Rabu 31 Jan 2024 15:41 WIB

Minum Sari Kurma Mentah, Pria Ini Terinfeksi Virus Nipah, Otaknya Membengkak Lalu Wafat

WHO klasifikasikan virus Nipah sebagai patogen prioritas dengan potensi pandemi.

Rep: Shelbi Asrianti/ Red: Reiny Dwinanda
Kelelawar buah yang terinfeksi menjadi salah satu penyebab penyebaran virus Nipah. Seorang warga Bangladesh terinfeksi virus Nipah setelah minum sari kurma yang terkontaminasi.
Foto: EPA
Kelelawar buah yang terinfeksi menjadi salah satu penyebab penyebaran virus Nipah. Seorang warga Bangladesh terinfeksi virus Nipah setelah minum sari kurma yang terkontaminasi.

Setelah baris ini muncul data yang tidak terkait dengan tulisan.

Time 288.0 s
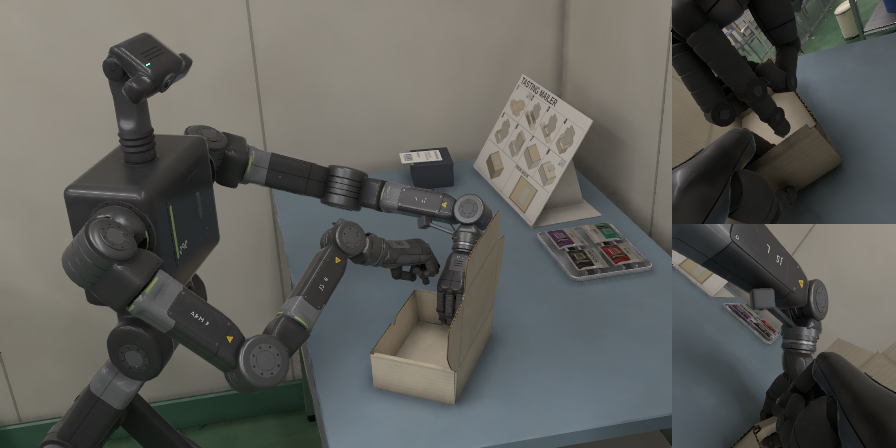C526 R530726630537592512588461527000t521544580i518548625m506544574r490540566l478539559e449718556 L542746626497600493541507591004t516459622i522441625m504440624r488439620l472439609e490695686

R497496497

REPUBLIKA.CO.ID, JAKARTA -- Seorang pria asal Bangladesh yang tidak diungkap identitasnya dilaporkan meninggal dunia karena virus Nipah. Dia mengalami pembengkakan otak setelah meminum sari kurma mentah yang terkontaminasi urine atau air liur kelelawar buah yang terinfeksi virus tersebut.

Virus Nipah, yang menginspirasi cerita dalam film blockbuster Contagion tentang pandemi global, bisa menewaskan hingga 75 persen orang yang terinfeksi. Direktur Institut Epidemiologi, Pengendalian dan Penelitian Penyakit (IEDCR) Kementerian Kesehatan Bangladesh, Tahmina Shirin, telah mengonfirmasi kasus kematian itu.

Baca Juga

"Sampelnya dikirim untuk uji laboratorium, dan hasilnya positif. Kami mengetahui bahwa orang tersebut meminum sari kurma mentah," ungkap Shirin, dikutip dari laman The Sun, Rabu (31/1/2024).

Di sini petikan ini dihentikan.